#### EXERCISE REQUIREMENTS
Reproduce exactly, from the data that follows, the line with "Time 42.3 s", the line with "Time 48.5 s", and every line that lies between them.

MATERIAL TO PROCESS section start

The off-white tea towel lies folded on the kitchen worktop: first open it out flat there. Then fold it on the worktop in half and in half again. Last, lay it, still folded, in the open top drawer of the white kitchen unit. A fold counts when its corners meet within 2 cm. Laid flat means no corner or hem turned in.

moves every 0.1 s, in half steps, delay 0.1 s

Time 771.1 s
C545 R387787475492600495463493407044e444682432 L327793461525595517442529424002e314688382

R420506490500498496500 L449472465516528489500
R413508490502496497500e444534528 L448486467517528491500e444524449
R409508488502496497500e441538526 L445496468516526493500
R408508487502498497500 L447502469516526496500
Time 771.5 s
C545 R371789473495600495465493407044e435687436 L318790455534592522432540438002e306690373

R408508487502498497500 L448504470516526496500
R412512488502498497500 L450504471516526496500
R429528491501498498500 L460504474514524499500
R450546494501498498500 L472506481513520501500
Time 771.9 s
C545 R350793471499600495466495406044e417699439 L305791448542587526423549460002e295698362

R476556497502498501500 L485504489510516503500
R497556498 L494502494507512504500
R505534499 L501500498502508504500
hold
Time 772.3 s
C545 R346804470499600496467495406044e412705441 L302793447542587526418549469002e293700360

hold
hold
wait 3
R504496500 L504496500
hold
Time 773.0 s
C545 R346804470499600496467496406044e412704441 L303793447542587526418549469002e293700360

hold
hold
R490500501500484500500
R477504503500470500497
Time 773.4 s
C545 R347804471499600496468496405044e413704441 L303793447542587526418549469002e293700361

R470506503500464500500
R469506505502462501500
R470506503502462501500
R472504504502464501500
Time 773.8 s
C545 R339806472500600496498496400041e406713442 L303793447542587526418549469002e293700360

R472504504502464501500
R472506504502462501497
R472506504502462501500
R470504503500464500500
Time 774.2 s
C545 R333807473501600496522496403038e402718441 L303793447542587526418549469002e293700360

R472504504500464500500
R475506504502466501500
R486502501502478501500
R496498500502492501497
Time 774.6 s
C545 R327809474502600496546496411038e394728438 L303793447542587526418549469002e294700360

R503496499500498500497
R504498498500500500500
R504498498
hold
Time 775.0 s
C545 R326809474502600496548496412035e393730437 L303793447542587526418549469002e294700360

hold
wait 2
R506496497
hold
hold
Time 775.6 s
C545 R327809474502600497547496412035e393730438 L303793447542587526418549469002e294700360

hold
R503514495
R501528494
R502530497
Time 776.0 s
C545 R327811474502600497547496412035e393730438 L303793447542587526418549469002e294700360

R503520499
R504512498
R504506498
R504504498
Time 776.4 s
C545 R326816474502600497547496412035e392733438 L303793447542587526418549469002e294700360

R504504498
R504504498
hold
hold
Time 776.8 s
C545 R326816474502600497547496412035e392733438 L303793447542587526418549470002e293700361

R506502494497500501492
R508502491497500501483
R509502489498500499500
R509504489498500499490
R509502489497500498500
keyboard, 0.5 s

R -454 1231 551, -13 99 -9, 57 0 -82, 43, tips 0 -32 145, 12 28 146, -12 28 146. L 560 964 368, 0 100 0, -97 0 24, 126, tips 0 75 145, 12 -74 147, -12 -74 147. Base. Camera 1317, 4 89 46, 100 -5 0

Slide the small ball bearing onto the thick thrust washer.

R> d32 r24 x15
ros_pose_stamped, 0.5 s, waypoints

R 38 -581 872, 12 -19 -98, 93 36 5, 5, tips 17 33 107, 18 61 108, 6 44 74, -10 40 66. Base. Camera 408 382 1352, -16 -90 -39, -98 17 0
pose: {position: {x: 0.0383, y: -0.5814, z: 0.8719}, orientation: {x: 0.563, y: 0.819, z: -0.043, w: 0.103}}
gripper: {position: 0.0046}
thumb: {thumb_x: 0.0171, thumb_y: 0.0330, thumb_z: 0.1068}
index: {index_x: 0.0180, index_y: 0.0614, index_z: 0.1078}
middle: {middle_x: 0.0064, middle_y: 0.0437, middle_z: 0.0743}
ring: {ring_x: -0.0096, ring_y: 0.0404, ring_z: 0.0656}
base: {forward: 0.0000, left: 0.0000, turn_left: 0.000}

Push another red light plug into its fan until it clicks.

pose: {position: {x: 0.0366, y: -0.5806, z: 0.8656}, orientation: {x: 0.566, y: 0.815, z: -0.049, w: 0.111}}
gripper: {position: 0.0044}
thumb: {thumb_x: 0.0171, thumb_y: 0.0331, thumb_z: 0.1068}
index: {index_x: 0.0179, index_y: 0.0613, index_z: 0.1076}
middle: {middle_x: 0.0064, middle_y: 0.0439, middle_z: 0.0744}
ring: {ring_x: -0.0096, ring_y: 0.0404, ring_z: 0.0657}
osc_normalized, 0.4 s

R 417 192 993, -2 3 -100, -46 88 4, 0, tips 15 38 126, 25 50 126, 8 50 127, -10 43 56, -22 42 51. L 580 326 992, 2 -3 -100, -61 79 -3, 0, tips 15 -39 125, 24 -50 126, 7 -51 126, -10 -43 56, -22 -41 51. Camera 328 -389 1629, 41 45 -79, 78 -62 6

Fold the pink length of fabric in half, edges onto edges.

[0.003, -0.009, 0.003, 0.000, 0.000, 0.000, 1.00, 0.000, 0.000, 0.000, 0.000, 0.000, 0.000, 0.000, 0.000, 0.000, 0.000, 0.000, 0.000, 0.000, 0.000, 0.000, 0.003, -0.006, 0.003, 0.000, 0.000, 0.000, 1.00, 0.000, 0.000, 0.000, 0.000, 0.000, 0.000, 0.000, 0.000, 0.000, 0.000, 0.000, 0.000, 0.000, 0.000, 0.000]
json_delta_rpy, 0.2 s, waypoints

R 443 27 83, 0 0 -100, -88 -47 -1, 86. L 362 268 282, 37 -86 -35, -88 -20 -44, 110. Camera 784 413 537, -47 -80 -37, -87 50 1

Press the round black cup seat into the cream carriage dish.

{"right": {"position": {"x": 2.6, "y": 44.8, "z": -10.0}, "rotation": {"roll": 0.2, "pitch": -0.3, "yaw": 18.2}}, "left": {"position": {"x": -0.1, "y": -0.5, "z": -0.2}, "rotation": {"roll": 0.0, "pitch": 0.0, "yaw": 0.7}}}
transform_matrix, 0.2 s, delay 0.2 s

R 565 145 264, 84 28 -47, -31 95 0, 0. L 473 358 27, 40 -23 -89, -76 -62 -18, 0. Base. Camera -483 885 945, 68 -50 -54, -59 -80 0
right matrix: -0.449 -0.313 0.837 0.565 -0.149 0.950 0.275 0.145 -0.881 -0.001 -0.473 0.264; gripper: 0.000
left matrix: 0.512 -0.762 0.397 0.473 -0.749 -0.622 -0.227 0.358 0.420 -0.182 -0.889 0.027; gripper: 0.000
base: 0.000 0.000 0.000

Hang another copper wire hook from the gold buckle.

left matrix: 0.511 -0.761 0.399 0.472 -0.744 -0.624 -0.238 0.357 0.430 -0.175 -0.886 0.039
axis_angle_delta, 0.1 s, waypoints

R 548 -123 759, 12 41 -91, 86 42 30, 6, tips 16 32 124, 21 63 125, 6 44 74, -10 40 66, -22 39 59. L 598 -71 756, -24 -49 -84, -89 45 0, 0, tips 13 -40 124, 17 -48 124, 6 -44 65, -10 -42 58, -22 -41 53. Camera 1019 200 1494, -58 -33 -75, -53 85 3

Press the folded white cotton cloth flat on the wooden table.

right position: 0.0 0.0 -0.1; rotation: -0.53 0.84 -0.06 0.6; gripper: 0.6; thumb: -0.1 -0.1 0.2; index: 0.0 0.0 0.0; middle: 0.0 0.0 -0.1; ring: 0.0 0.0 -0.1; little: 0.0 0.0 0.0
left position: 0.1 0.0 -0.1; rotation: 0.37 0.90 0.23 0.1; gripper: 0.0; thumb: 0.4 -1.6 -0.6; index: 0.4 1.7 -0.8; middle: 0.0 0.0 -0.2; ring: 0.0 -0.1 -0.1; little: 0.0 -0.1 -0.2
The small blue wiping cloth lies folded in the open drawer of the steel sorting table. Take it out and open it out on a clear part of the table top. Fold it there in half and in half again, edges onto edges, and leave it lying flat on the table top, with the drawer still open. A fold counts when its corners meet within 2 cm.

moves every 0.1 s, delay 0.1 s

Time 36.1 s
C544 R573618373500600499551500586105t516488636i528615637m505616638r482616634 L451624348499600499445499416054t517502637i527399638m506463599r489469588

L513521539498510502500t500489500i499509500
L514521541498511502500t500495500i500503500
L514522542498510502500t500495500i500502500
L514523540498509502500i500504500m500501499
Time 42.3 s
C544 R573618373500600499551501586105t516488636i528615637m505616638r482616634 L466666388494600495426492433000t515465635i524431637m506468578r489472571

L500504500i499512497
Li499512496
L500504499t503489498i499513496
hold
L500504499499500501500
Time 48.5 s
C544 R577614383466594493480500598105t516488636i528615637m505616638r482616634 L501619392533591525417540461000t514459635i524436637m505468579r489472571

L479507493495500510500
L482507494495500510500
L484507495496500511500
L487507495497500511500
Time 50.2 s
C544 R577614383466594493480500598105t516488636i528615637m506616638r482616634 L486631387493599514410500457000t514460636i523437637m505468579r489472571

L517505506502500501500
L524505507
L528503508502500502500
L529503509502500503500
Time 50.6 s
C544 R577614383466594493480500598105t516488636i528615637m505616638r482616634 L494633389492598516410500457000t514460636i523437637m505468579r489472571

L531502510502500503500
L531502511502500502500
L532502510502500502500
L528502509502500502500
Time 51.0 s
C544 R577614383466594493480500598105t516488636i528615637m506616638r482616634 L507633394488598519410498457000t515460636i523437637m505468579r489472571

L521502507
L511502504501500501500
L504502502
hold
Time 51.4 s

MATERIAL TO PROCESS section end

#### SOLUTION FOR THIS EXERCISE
Time 42.3 s
C544 R573618373500600499551501586105t516488636i528615637m505616638r482616634 L466666388494600495426492433000t515465635i524431637m506468578r489472571

L500504500i499512497
Li499512496
L500504499t503489498i499513496
hold
L500504499499500501500
Time 48.5 s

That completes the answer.